Vuelta is gonna get a pretty strong field, as usual in the last few years. I'm assuming a bunch of the top guys from the Tour will be there on a 2nd peak, which is usually a little lower and a bunch of others will come relatively fresher after Giro + Olympics. Contador would likely tier 1 contender coming in relatively fresh. Its hard to predict how these levels compare to each other. Often you see the guy's coming from the Tour being slightly off their Tour shape, and being more susceptible to having a bad day. Especially on the hardest stages. I think freshness is more important for those, then for the typical unipublic stages. Looking at the parcours, there's only one multi mountain stage, so that should help those who come off the Tour.
Looking at the parcours, the strongest climber will win. Being relatively better at steeper and shorter climbs is an advantage. The tt will be all about who's got the most energy left.

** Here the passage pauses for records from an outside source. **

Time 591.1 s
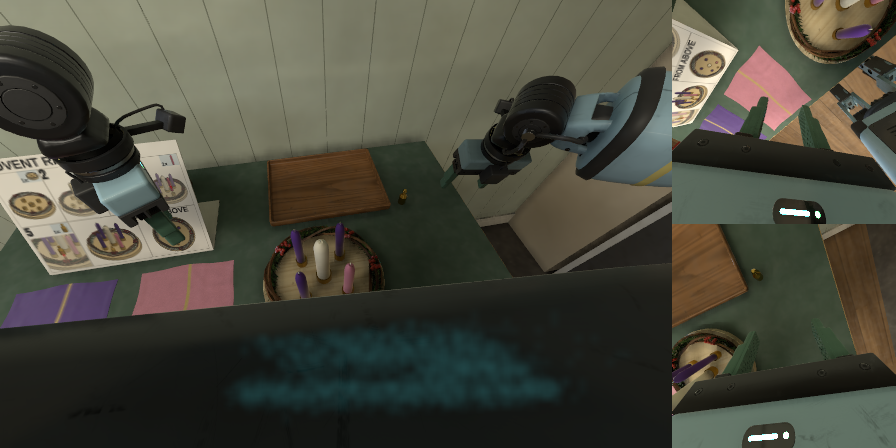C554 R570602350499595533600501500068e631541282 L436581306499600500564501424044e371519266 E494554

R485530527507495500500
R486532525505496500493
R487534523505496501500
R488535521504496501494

I don't really know how the Olympics will affect this, however. It makes me think doing that double will be even harder. There are 26 days between the End of the Tour and the start of the Vuelta. This was also the case in 2012. However, in 2012, the Olympics started the weekend after the Tour. This year, there's an additional week between the Tour, and the start of the Olympics, so the road race is square in the middle between Tour and Vuelta.
We don't really have reference to how this affects a double attempt. Froome tried in 2012, started in a little bit less form than in the Tour, and then completely ran out of gas in the third week. This is the only reference we have. Some factors are completely different however.
- Preperations for doing all these races are likely more specific
- Peak in Tour will be later
- They'll likely go deeper than in Froome did in 2012
- More travel, possible jet lag
- Different early season, Froome didn't do much in the spring, but then in 2012 he did even less. Same goes for Purito for example. Quintana raced quite hard in the spring.
- I'm probably missing some stuff as well.
Al in all, this 10 week period will be super hard on those riders. They'll have to their peak in the 3rd week of those 10 weeks, and then hold it throughout the recuperation period between the GTs to compete in the Olympics, all the way to the end of the third week if they want to possibly win the Vuelta as well.
If you then look at what Contador has to do for the Vuelta, it's rest and recover > train > race prep race > train > go to Vuelta. Unless the likes of Chaves, Superman, or Kruijswijk reach a level we haven't seen of them before, Contador has to be the favourite, assuming he won't ride the Olympics. If it goes well, I'd say 2-3 stage wins.